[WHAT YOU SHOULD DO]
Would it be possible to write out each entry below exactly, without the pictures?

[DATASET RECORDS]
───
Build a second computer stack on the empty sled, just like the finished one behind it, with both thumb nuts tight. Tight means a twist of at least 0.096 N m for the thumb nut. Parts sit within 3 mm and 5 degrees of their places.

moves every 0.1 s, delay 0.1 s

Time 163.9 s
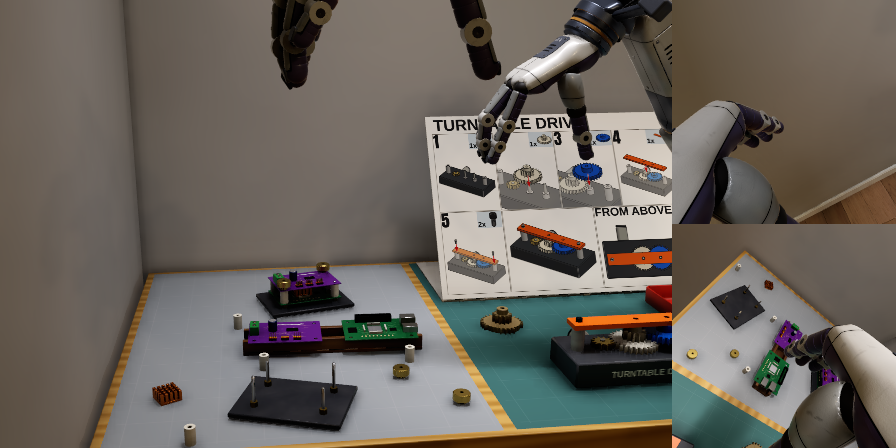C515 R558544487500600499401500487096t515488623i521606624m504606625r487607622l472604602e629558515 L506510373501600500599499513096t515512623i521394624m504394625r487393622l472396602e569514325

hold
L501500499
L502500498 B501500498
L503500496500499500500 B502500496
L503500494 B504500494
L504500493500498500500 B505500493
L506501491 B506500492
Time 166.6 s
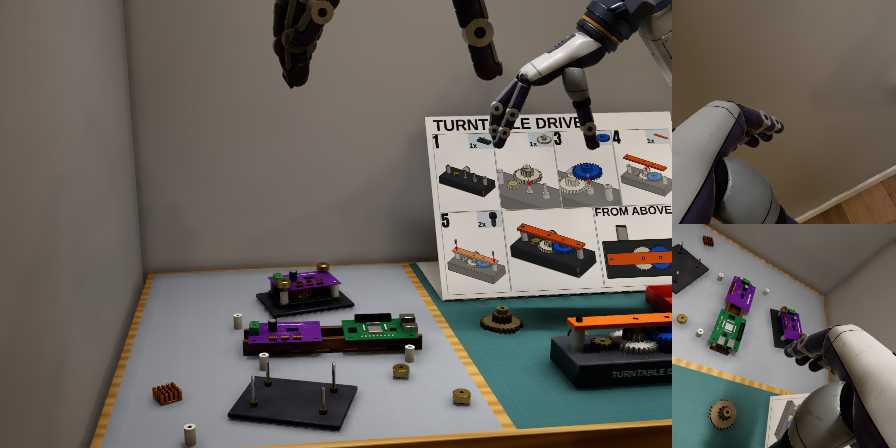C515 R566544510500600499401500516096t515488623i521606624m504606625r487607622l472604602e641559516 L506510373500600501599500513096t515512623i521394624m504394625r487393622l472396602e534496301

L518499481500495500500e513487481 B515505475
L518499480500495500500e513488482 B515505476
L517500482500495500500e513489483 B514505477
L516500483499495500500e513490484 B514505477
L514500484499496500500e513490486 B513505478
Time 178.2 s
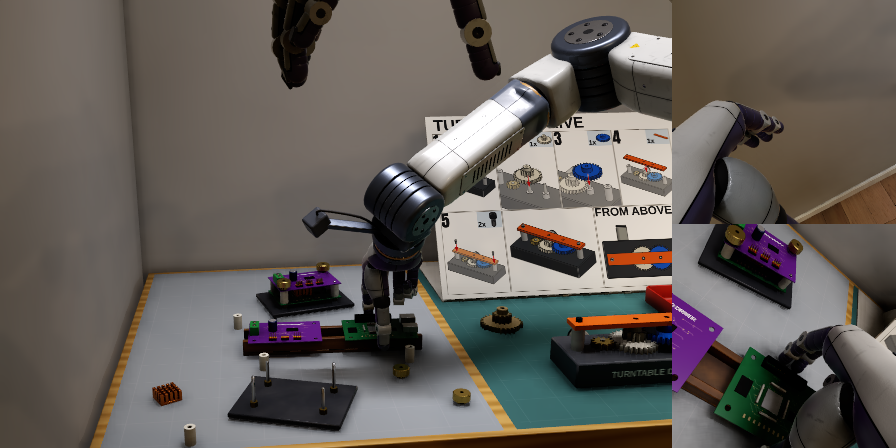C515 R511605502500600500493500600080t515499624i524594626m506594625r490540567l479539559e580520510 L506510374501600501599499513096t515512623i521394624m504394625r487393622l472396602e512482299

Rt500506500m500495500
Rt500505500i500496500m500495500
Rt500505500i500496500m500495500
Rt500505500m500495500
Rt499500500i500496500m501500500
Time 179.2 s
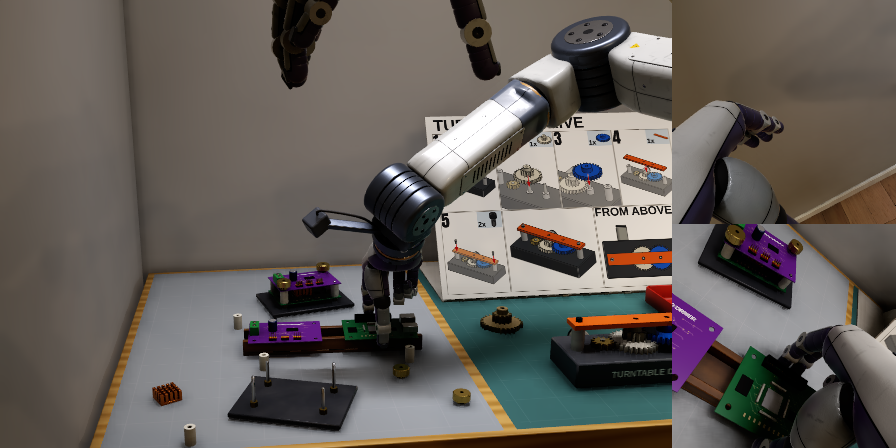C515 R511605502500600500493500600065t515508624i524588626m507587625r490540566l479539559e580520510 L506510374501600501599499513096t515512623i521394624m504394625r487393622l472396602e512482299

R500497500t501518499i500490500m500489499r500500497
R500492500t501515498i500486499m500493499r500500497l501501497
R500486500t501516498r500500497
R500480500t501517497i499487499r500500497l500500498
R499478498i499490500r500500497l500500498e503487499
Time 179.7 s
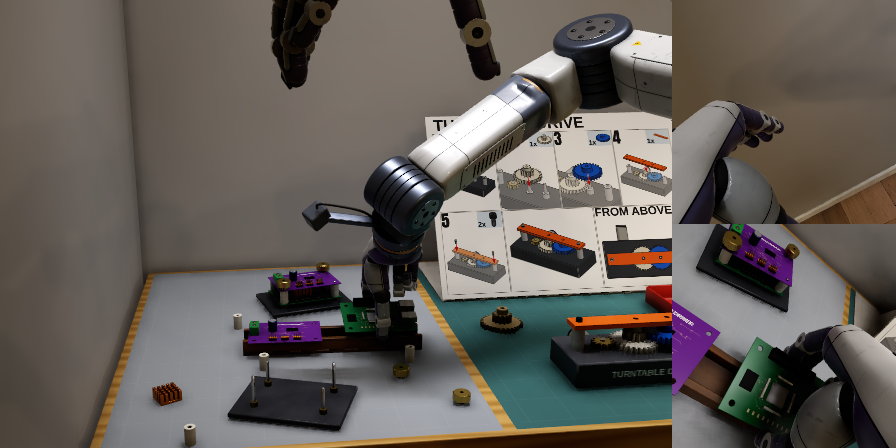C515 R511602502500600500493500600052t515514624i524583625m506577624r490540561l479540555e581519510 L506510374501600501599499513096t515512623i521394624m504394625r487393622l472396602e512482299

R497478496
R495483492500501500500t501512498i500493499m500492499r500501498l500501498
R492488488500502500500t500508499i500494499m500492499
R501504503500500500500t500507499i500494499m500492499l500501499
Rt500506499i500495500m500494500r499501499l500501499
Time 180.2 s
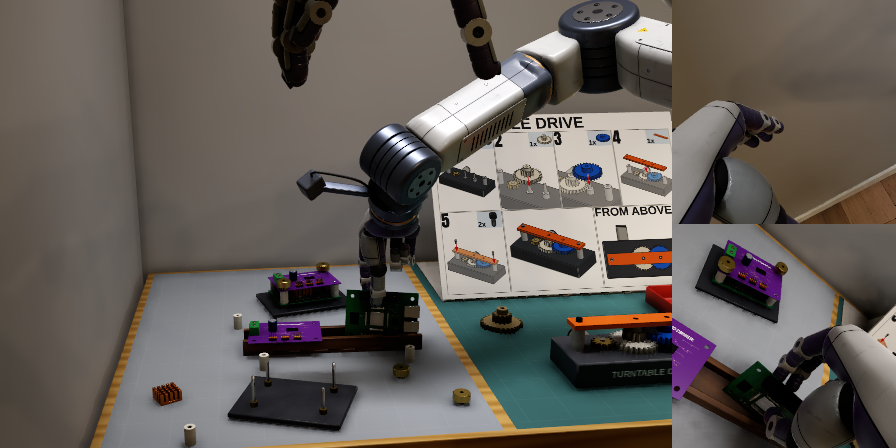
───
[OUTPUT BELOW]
Build a second computer stack on the empty sled, just like the finished one behind it, with both thumb nuts tight. Tight means a twist of at least 0.096 N m for the thumb nut. Parts sit within 3 mm and 5 degrees of their places.

moves every 0.1 s, delay 0.1 s

Time 163.9 s
C515 R558544487500600499401500487096t515488623i521606624m504606625r487607622l472604602e629558515 L506510373501600500599499513096t515512623i521394624m504394625r487393622l472396602e569514325

hold
L501500499
L502500498 B501500498
L503500496500499500500 B502500496
L503500494 B504500494
L504500493500498500500 B505500493
L506501491 B506500492
Time 166.6 s
C515 R566544510500600499401500516096t515488623i521606624m504606625r487607622l472604602e641559516 L506510373500600501599500513096t515512623i521394624m504394625r487393622l472396602e534496301

L518499481500495500500e513487481 B515505475
L518499480500495500500e513488482 B515505476
L517500482500495500500e513489483 B514505477
L516500483499495500500e513490484 B514505477
L514500484499496500500e513490486 B513505478
Time 178.2 s
C515 R511605502500600500493500600080t515499624i524594626m506594625r490540567l479539559e580520510 L506510374501600501599499513096t515512623i521394624m504394625r487393622l472396602e512482299

Rt500506500m500495500
Rt500505500i500496500m500495500
Rt500505500i500496500m500495500
Rt500505500m500495500
Rt499500500i500496500m501500500
Time 179.2 s
C515 R511605502500600500493500600065t515508624i524588626m507587625r490540566l479539559e580520510 L506510374501600501599499513096t515512623i521394624m504394625r487393622l472396602e512482299

R500497500t501518499i500490500m500489499r500500497
R500492500t501515498i500486499m500493499r500500497l501501497
R500486500t501516498r500500497
R500480500t501517497i499487499r500500497l500500498
R499478498i499490500r500500497l500500498e503487499
Time 179.7 s
C515 R511602502500600500493500600052t515514624i524583625m506577624r490540561l479540555e581519510 L506510374501600501599499513096t515512623i521394624m504394625r487393622l472396602e512482299

R497478496
R495483492500501500500t501512498i500493499m500492499r500501498l500501498
R492488488500502500500t500508499i500494499m500492499
R501504503500500500500t500507499i500494499m500492499l500501499
Rt500506499i500495500m500494500r499501499l500501499
Time 180.2 s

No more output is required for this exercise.